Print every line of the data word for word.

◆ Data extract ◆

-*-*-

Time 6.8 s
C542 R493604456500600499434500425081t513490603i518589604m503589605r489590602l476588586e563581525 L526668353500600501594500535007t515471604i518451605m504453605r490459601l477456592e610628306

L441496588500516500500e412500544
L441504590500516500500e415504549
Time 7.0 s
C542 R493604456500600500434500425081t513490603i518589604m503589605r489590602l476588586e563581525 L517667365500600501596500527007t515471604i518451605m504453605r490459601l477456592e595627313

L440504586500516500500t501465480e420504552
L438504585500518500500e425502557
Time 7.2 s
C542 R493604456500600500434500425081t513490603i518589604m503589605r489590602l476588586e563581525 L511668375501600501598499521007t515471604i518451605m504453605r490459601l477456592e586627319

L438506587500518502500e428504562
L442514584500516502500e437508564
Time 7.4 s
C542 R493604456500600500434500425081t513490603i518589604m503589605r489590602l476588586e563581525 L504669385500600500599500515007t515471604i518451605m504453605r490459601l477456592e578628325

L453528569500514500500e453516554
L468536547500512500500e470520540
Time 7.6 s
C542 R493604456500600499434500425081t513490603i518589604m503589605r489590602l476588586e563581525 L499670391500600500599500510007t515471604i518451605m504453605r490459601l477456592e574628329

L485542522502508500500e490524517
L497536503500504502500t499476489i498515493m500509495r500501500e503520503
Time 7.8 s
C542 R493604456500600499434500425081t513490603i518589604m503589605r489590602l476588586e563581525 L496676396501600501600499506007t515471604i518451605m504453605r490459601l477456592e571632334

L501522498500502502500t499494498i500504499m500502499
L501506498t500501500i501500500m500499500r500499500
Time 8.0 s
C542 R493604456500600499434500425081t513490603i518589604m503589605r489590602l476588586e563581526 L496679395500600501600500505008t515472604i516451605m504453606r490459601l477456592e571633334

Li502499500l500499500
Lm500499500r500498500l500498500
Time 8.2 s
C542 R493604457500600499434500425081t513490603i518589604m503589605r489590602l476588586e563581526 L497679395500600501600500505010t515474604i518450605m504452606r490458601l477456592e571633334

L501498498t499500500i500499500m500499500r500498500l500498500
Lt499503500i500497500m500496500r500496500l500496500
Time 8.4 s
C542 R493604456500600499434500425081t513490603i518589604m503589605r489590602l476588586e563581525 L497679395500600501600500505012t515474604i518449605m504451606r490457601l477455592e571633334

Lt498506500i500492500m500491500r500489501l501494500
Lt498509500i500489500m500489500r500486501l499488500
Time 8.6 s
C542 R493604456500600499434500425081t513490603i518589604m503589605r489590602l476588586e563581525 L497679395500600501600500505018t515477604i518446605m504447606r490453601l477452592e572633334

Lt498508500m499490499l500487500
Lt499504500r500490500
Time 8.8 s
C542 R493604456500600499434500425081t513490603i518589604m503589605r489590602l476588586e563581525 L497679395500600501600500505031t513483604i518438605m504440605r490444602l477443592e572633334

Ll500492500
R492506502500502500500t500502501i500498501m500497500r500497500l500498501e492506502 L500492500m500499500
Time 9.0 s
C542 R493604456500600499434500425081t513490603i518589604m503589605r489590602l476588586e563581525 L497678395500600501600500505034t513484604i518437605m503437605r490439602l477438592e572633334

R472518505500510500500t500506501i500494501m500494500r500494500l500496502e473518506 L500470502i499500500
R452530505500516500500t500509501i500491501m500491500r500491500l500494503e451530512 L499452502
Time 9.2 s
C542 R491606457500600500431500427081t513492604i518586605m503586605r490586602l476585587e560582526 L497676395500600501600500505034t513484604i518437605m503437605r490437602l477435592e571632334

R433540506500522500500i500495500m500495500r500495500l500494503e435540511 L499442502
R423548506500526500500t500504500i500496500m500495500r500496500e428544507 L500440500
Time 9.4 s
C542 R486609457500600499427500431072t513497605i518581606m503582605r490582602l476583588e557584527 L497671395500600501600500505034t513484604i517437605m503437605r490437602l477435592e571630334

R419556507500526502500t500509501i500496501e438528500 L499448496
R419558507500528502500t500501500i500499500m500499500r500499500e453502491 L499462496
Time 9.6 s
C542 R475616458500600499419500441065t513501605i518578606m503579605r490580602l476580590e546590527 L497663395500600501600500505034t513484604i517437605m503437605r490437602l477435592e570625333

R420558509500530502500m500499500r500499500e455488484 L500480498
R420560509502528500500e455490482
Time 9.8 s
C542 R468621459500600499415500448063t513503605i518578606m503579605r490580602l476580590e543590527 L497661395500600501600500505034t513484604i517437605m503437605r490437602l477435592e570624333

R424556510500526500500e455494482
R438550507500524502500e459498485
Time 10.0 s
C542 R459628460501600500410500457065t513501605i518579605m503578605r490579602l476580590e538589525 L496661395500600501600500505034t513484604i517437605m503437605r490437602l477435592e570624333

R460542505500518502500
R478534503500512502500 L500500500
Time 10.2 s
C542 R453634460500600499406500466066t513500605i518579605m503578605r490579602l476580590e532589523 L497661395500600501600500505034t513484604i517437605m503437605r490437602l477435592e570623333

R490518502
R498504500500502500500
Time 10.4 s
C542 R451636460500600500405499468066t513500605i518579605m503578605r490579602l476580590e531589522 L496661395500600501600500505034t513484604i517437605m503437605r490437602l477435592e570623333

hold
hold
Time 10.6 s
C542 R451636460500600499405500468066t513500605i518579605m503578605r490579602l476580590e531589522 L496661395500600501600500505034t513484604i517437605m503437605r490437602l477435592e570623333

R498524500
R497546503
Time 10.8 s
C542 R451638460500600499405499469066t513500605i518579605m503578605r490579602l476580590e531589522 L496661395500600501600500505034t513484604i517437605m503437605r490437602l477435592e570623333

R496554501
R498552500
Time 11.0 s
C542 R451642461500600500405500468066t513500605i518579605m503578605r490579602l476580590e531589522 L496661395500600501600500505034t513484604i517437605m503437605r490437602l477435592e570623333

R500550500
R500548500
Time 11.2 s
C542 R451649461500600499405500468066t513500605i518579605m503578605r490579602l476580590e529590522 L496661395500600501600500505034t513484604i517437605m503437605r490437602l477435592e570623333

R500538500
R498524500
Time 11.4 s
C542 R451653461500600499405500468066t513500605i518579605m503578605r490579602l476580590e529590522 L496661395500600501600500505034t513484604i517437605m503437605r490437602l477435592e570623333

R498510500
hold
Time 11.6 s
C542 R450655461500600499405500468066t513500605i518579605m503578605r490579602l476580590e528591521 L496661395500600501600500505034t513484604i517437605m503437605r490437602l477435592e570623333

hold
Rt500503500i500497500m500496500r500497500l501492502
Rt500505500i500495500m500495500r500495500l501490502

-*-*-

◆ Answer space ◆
Time 6.8 s
C542 R493604456500600499434500425081t513490603i518589604m503589605r489590602l476588586e563581525 L526668353500600501594500535007t515471604i518451605m504453605r490459601l477456592e610628306

L441496588500516500500e412500544
L441504590500516500500e415504549
Time 7.0 s
C542 R493604456500600500434500425081t513490603i518589604m503589605r489590602l476588586e563581525 L517667365500600501596500527007t515471604i518451605m504453605r490459601l477456592e595627313

L440504586500516500500t501465480e420504552
L438504585500518500500e425502557
Time 7.2 s
C542 R493604456500600500434500425081t513490603i518589604m503589605r489590602l476588586e563581525 L511668375501600501598499521007t515471604i518451605m504453605r490459601l477456592e586627319

L438506587500518502500e428504562
L442514584500516502500e437508564
Time 7.4 s
C542 R493604456500600500434500425081t513490603i518589604m503589605r489590602l476588586e563581525 L504669385500600500599500515007t515471604i518451605m504453605r490459601l477456592e578628325

L453528569500514500500e453516554
L468536547500512500500e470520540
Time 7.6 s
C542 R493604456500600499434500425081t513490603i518589604m503589605r489590602l476588586e563581525 L499670391500600500599500510007t515471604i518451605m504453605r490459601l477456592e574628329

L485542522502508500500e490524517
L497536503500504502500t499476489i498515493m500509495r500501500e503520503
Time 7.8 s
C542 R493604456500600499434500425081t513490603i518589604m503589605r489590602l476588586e563581525 L496676396501600501600499506007t515471604i518451605m504453605r490459601l477456592e571632334

L501522498500502502500t499494498i500504499m500502499
L501506498t500501500i501500500m500499500r500499500
Time 8.0 s
C542 R493604456500600499434500425081t513490603i518589604m503589605r489590602l476588586e563581526 L496679395500600501600500505008t515472604i516451605m504453606r490459601l477456592e571633334

Li502499500l500499500
Lm500499500r500498500l500498500
Time 8.2 s
C542 R493604457500600499434500425081t513490603i518589604m503589605r489590602l476588586e563581526 L497679395500600501600500505010t515474604i518450605m504452606r490458601l477456592e571633334

L501498498t499500500i500499500m500499500r500498500l500498500
Lt499503500i500497500m500496500r500496500l500496500
Time 8.4 s
C542 R493604456500600499434500425081t513490603i518589604m503589605r489590602l476588586e563581525 L497679395500600501600500505012t515474604i518449605m504451606r490457601l477455592e571633334

Lt498506500i500492500m500491500r500489501l501494500
Lt498509500i500489500m500489500r500486501l499488500
Time 8.6 s
C542 R493604456500600499434500425081t513490603i518589604m503589605r489590602l476588586e563581525 L497679395500600501600500505018t515477604i518446605m504447606r490453601l477452592e572633334

Lt498508500m499490499l500487500
Lt499504500r500490500
Time 8.8 s
C542 R493604456500600499434500425081t513490603i518589604m503589605r489590602l476588586e563581525 L497679395500600501600500505031t513483604i518438605m504440605r490444602l477443592e572633334

Ll500492500
R492506502500502500500t500502501i500498501m500497500r500497500l500498501e492506502 L500492500m500499500
Time 9.0 s
C542 R493604456500600499434500425081t513490603i518589604m503589605r489590602l476588586e563581525 L497678395500600501600500505034t513484604i518437605m503437605r490439602l477438592e572633334

R472518505500510500500t500506501i500494501m500494500r500494500l500496502e473518506 L500470502i499500500
R452530505500516500500t500509501i500491501m500491500r500491500l500494503e451530512 L499452502
Time 9.2 s
C542 R491606457500600500431500427081t513492604i518586605m503586605r490586602l476585587e560582526 L497676395500600501600500505034t513484604i518437605m503437605r490437602l477435592e571632334

R433540506500522500500i500495500m500495500r500495500l500494503e435540511 L499442502
R423548506500526500500t500504500i500496500m500495500r500496500e428544507 L500440500
Time 9.4 s
C542 R486609457500600499427500431072t513497605i518581606m503582605r490582602l476583588e557584527 L497671395500600501600500505034t513484604i517437605m503437605r490437602l477435592e571630334

R419556507500526502500t500509501i500496501e438528500 L499448496
R419558507500528502500t500501500i500499500m500499500r500499500e453502491 L499462496
Time 9.6 s
C542 R475616458500600499419500441065t513501605i518578606m503579605r490580602l476580590e546590527 L497663395500600501600500505034t513484604i517437605m503437605r490437602l477435592e570625333

R420558509500530502500m500499500r500499500e455488484 L500480498
R420560509502528500500e455490482
Time 9.8 s
C542 R468621459500600499415500448063t513503605i518578606m503579605r490580602l476580590e543590527 L497661395500600501600500505034t513484604i517437605m503437605r490437602l477435592e570624333

R424556510500526500500e455494482
R438550507500524502500e459498485
Time 10.0 s
C542 R459628460501600500410500457065t513501605i518579605m503578605r490579602l476580590e538589525 L496661395500600501600500505034t513484604i517437605m503437605r490437602l477435592e570624333

R460542505500518502500
R478534503500512502500 L500500500
Time 10.2 s
C542 R453634460500600499406500466066t513500605i518579605m503578605r490579602l476580590e532589523 L497661395500600501600500505034t513484604i517437605m503437605r490437602l477435592e570623333

R490518502
R498504500500502500500
Time 10.4 s
C542 R451636460500600500405499468066t513500605i518579605m503578605r490579602l476580590e531589522 L496661395500600501600500505034t513484604i517437605m503437605r490437602l477435592e570623333

hold
hold
Time 10.6 s
C542 R451636460500600499405500468066t513500605i518579605m503578605r490579602l476580590e531589522 L496661395500600501600500505034t513484604i517437605m503437605r490437602l477435592e570623333

R498524500
R497546503
Time 10.8 s
C542 R451638460500600499405499469066t513500605i518579605m503578605r490579602l476580590e531589522 L496661395500600501600500505034t513484604i517437605m503437605r490437602l477435592e570623333

R496554501
R498552500
Time 11.0 s
C542 R451642461500600500405500468066t513500605i518579605m503578605r490579602l476580590e531589522 L496661395500600501600500505034t513484604i517437605m503437605r490437602l477435592e570623333

R500550500
R500548500
Time 11.2 s
C542 R451649461500600499405500468066t513500605i518579605m503578605r490579602l476580590e529590522 L496661395500600501600500505034t513484604i517437605m503437605r490437602l477435592e570623333

R500538500
R498524500
Time 11.4 s
C542 R451653461500600499405500468066t513500605i518579605m503578605r490579602l476580590e529590522 L496661395500600501600500505034t513484604i517437605m503437605r490437602l477435592e570623333

R498510500
hold
Time 11.6 s
C542 R450655461500600499405500468066t513500605i518579605m503578605r490579602l476580590e528591521 L496661395500600501600500505034t513484604i517437605m503437605r490437602l477435592e570623333

hold
Rt500503500i500497500m500496500r500497500l501492502
Rt500505500i500495500m500495500r500495500l501490502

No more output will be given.